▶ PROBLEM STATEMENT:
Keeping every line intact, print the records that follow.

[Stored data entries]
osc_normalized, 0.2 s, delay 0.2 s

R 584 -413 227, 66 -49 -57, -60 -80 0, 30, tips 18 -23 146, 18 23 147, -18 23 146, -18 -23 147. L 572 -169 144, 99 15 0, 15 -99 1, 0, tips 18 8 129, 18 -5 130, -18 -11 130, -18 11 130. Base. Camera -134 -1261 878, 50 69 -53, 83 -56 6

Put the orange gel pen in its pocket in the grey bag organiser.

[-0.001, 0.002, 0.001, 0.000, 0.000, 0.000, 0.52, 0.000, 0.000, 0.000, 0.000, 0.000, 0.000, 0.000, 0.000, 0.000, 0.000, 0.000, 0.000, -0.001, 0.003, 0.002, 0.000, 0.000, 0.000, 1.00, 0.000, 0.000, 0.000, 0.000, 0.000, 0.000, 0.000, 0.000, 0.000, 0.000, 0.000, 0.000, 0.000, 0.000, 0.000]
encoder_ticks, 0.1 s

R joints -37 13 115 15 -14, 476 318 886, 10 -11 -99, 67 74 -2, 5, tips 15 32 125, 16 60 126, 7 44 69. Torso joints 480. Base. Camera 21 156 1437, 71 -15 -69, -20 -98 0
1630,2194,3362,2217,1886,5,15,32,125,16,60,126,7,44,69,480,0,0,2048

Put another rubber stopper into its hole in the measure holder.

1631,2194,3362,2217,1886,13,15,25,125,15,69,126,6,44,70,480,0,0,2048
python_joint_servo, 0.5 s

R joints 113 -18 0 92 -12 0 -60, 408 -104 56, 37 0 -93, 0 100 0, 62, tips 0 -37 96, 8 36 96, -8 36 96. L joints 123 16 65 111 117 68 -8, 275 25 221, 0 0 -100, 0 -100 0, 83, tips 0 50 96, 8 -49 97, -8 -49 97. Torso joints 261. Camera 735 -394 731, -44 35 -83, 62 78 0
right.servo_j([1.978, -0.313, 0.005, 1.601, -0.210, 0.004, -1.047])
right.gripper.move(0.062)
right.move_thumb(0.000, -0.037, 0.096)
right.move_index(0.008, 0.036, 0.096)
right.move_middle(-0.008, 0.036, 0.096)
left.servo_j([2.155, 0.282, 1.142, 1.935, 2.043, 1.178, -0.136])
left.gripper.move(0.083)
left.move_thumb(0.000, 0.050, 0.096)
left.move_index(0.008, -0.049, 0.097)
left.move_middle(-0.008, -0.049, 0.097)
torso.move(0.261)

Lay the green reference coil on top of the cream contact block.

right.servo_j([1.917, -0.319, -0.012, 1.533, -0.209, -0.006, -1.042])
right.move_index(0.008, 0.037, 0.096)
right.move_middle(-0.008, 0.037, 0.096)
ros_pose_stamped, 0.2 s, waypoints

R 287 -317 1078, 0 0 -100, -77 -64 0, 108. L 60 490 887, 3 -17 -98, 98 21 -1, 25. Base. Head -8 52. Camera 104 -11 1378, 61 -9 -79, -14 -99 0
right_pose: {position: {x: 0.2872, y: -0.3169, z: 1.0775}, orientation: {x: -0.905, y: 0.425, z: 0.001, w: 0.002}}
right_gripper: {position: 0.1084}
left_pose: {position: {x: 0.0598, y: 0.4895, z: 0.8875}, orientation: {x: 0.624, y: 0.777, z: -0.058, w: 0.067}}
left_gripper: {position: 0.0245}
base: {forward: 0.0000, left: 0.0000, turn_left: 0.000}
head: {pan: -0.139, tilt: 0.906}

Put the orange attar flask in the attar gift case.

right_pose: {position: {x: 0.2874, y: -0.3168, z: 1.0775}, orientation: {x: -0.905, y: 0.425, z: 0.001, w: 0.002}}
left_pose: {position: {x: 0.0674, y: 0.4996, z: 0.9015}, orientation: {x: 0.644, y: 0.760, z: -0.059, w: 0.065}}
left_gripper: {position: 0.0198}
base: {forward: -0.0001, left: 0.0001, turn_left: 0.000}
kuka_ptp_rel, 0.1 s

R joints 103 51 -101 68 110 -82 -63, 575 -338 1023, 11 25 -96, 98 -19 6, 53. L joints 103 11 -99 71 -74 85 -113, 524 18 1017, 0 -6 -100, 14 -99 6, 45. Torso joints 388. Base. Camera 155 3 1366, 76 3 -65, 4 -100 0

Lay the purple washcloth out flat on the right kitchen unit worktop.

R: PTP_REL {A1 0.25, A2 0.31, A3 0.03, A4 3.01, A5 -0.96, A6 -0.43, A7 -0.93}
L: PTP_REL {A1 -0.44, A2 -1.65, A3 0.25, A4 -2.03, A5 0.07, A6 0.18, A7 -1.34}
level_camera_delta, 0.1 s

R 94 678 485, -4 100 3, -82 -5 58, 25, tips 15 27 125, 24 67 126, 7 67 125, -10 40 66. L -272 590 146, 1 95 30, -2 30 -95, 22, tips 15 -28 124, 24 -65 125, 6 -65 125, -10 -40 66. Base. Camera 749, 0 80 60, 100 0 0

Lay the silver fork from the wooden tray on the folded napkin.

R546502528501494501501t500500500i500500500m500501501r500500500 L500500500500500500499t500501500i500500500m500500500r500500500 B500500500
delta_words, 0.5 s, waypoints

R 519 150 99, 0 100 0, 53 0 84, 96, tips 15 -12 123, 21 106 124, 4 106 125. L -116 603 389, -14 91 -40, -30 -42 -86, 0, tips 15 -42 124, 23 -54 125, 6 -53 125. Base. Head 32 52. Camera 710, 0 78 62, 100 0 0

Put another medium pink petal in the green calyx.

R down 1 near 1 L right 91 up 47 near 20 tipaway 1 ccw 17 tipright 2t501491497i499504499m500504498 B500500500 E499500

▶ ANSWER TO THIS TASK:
osc_normalized, 0.2 s, delay 0.2 s

R 584 -413 227, 66 -49 -57, -60 -80 0, 30, tips 18 -23 146, 18 23 147, -18 23 146, -18 -23 147. L 572 -169 144, 99 15 0, 15 -99 1, 0, tips 18 8 129, 18 -5 130, -18 -11 130, -18 11 130. Base. Camera -134 -1261 878, 50 69 -53, 83 -56 6

Put the orange gel pen in its pocket in the grey bag organiser.

[-0.001, 0.002, 0.001, 0.000, 0.000, 0.000, 0.52, 0.000, 0.000, 0.000, 0.000, 0.000, 0.000, 0.000, 0.000, 0.000, 0.000, 0.000, 0.000, -0.001, 0.003, 0.002, 0.000, 0.000, 0.000, 1.00, 0.000, 0.000, 0.000, 0.000, 0.000, 0.000, 0.000, 0.000, 0.000, 0.000, 0.000, 0.000, 0.000, 0.000, 0.000]
encoder_ticks, 0.1 s

R joints -37 13 115 15 -14, 476 318 886, 10 -11 -99, 67 74 -2, 5, tips 15 32 125, 16 60 126, 7 44 69. Torso joints 480. Base. Camera 21 156 1437, 71 -15 -69, -20 -98 0
1630,2194,3362,2217,1886,5,15,32,125,16,60,126,7,44,69,480,0,0,2048

Put another rubber stopper into its hole in the measure holder.

1631,2194,3362,2217,1886,13,15,25,125,15,69,126,6,44,70,480,0,0,2048
python_joint_servo, 0.5 s

R joints 113 -18 0 92 -12 0 -60, 408 -104 56, 37 0 -93, 0 100 0, 62, tips 0 -37 96, 8 36 96, -8 36 96. L joints 123 16 65 111 117 68 -8, 275 25 221, 0 0 -100, 0 -100 0, 83, tips 0 50 96, 8 -49 97, -8 -49 97. Torso joints 261. Camera 735 -394 731, -44 35 -83, 62 78 0
right.servo_j([1.978, -0.313, 0.005, 1.601, -0.210, 0.004, -1.047])
right.gripper.move(0.062)
right.move_thumb(0.000, -0.037, 0.096)
right.move_index(0.008, 0.036, 0.096)
right.move_middle(-0.008, 0.036, 0.096)
left.servo_j([2.155, 0.282, 1.142, 1.935, 2.043, 1.178, -0.136])
left.gripper.move(0.083)
left.move_thumb(0.000, 0.050, 0.096)
left.move_index(0.008, -0.049, 0.097)
left.move_middle(-0.008, -0.049, 0.097)
torso.move(0.261)

Lay the green reference coil on top of the cream contact block.

right.servo_j([1.917, -0.319, -0.012, 1.533, -0.209, -0.006, -1.042])
right.move_index(0.008, 0.037, 0.096)
right.move_middle(-0.008, 0.037, 0.096)
ros_pose_stamped, 0.2 s, waypoints

R 287 -317 1078, 0 0 -100, -77 -64 0, 108. L 60 490 887, 3 -17 -98, 98 21 -1, 25. Base. Head -8 52. Camera 104 -11 1378, 61 -9 -79, -14 -99 0
right_pose: {position: {x: 0.2872, y: -0.3169, z: 1.0775}, orientation: {x: -0.905, y: 0.425, z: 0.001, w: 0.002}}
right_gripper: {position: 0.1084}
left_pose: {position: {x: 0.0598, y: 0.4895, z: 0.8875}, orientation: {x: 0.624, y: 0.777, z: -0.058, w: 0.067}}
left_gripper: {position: 0.0245}
base: {forward: 0.0000, left: 0.0000, turn_left: 0.000}
head: {pan: -0.139, tilt: 0.906}

Put the orange attar flask in the attar gift case.

right_pose: {position: {x: 0.2874, y: -0.3168, z: 1.0775}, orientation: {x: -0.905, y: 0.425, z: 0.001, w: 0.002}}
left_pose: {position: {x: 0.0674, y: 0.4996, z: 0.9015}, orientation: {x: 0.644, y: 0.760, z: -0.059, w: 0.065}}
left_gripper: {position: 0.0198}
base: {forward: -0.0001, left: 0.0001, turn_left: 0.000}
kuka_ptp_rel, 0.1 s

R joints 103 51 -101 68 110 -82 -63, 575 -338 1023, 11 25 -96, 98 -19 6, 53. L joints 103 11 -99 71 -74 85 -113, 524 18 1017, 0 -6 -100, 14 -99 6, 45. Torso joints 388. Base. Camera 155 3 1366, 76 3 -65, 4 -100 0

Lay the purple washcloth out flat on the right kitchen unit worktop.

R: PTP_REL {A1 0.25, A2 0.31, A3 0.03, A4 3.01, A5 -0.96, A6 -0.43, A7 -0.93}
L: PTP_REL {A1 -0.44, A2 -1.65, A3 0.25, A4 -2.03, A5 0.07, A6 0.18, A7 -1.34}
level_camera_delta, 0.1 s

R 94 678 485, -4 100 3, -82 -5 58, 25, tips 15 27 125, 24 67 126, 7 67 125, -10 40 66. L -272 590 146, 1 95 30, -2 30 -95, 22, tips 15 -28 124, 24 -65 125, 6 -65 125, -10 -40 66. Base. Camera 749, 0 80 60, 100 0 0

Lay the silver fork from the wooden tray on the folded napkin.

R546502528501494501501t500500500i500500500m500501501r500500500 L500500500500500500499t500501500i500500500m500500500r500500500 B500500500
delta_words, 0.5 s, waypoints

R 519 150 99, 0 100 0, 53 0 84, 96, tips 15 -12 123, 21 106 124, 4 106 125. L -116 603 389, -14 91 -40, -30 -42 -86, 0, tips 15 -42 124, 23 -54 125, 6 -53 125. Base. Head 32 52. Camera 710, 0 78 62, 100 0 0

Put another medium pink petal in the green calyx.

R down 1 near 1 L right 91 up 47 near 20 tipaway 1 ccw 17 tipright 2t501491497i499504499m500504498 B500500500 E499500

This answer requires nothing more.